6人組ガールズグループ「BiSH」が22日、東京・国立代々木競技場第一体育館でワンマンライブを開催。アンコールで、来年6月29日の東京ドーム公演をもって解散することを発表した。

 セントチヒロ・チッチは「私たちBiSHには大きな大きな夢がありました。私たちBiSHは夢だった東京ドームで6月29日、解散します」とファンに発表した。

 2015年に〝楽器を持たないパンクバンド〟として結成され、現在はセントチヒロ・チッチ、アイナ・ジ・エンド、モモコグミカンパニー、ハシヤスメ・アツコ、リンリン、アユニ・Dの6人で構成される。昨年12月24日に2023年でのグループ解散を電撃発表していたが、解散日などは未定だった。

 東京ドーム公演は結成当初から掲げてきた〝夢〟。
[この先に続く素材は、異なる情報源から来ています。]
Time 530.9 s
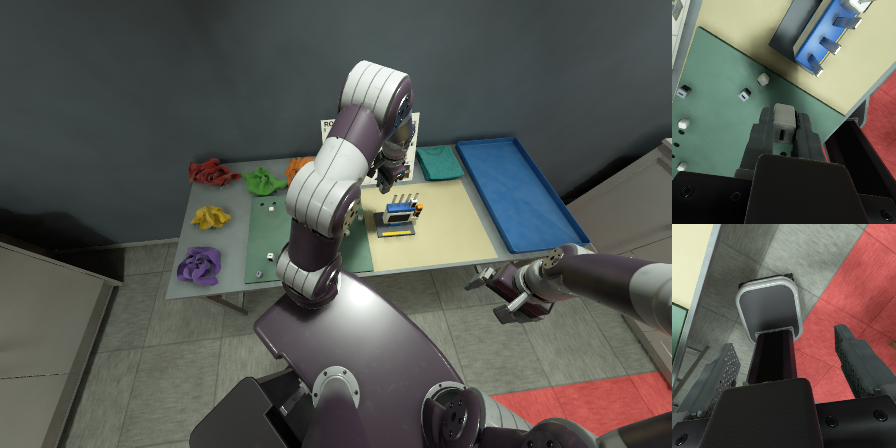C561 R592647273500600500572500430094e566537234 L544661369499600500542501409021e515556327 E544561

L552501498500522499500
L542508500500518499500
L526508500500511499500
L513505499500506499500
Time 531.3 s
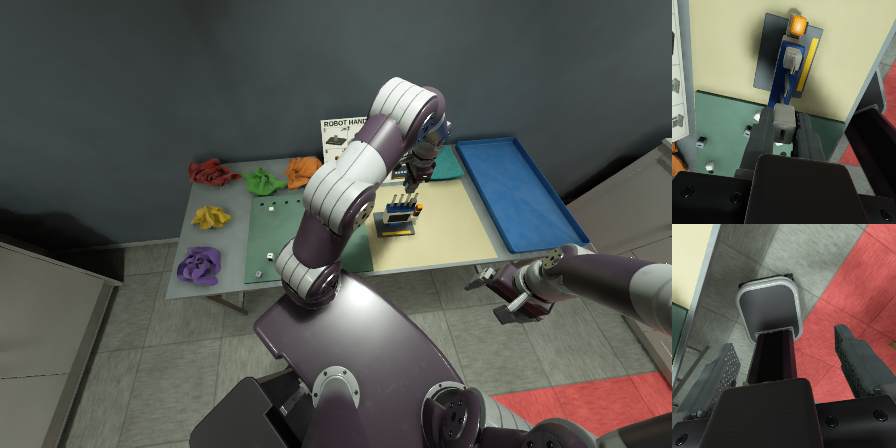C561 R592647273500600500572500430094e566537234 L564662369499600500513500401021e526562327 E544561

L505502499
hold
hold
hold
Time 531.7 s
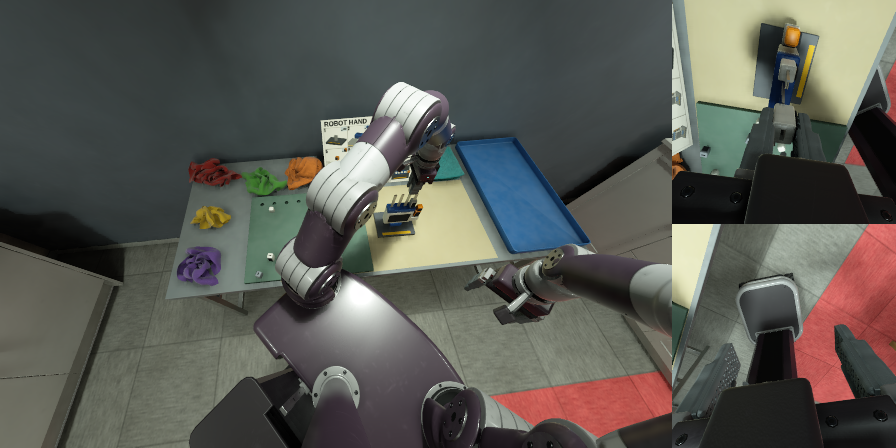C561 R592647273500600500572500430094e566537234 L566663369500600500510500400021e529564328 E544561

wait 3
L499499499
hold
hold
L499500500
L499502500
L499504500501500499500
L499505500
グループにとって最初で最後となる大舞台で、約8年の活動に終止符を打つことになった。

 セントチヒロ・チッチは「結成当初からみんな東京ドームに立ちたいと思っていたけど、まさかかなううとは思ってなかった。BiSHにとっては大きなプレゼント。BiSHにとってすごく本望というか、一番いい場所で解散させてもらえるなと思いました。もうこれ以上の解散する場所がないくらいうれしい場所で、マジうれしい!という感じ。ほんとに8年間、目標と言い続けていたから」と心境を明かした。

 東京ドームでは、BOOWY、X JAPAN、FUNKY MONKEY BABYSら人気アーティストが解散ライブを開催。ハシヤスメ・アツコは「女性アーティストの方は少ない。自分たちが7~8年頑張ってきたことが解散で消えてしまうんじゃなくて、形として残る。やってきたことは間違いじゃなかった。解散は寂しい気持ちにはなるんですけど、残せると思うと最後に夢がかなう」と前を向いた。

 メンバーには今月頭に知らされた。セントチヒロ・チッチは「決まったときは衝撃であ然として寂しさもあったですけど」と戸惑いもあったとしながら「ゴールが決まったからには、もっと燃えていきたい」と、BiSHらしく残り7か月あまりの活動に全力投球だ。解散後についても「メンバーは個性豊かですし、いろんなことができると思うけど、いまはBiSHとして6人が奇跡的に揃ったことが幸せですし、目の前のことに集中したい。6月29日までBiSHを燃えたぎらせたい。それがいまのBiSHでやりたいことです」と言い切った。

 これまで横浜アリーナ、幕張メッセでワンマンライブを行い、大型ロックフェスに多数出演。昨年は初めてNHK紅白歌合戦出場を果たした。

 夢の舞台に到達しながら惜しい気もするが、メンバーは〝一番カッコいい瞬間〟に解散することを決めていたという。

 セントチヒロ・チッチは「8年活動してきて、自分たちが一番輝けるカッコいい瞬間がもうすぐ来るかも。みんなでたくさんの夢をがむしゃらにつかんできた。だから2023年に解散するのはBiSHにとってベストなタイミング。伝説を残せるようなBiSHでありたい」と語った。

 なお、この日の公演は「世界で一番綺麗なBiSH」と題し、初の試みとして、最新曲「サヨナラサラバ」や代表曲「オーケストラ」「プロミスザスター」などをフルオーケストラで披露した。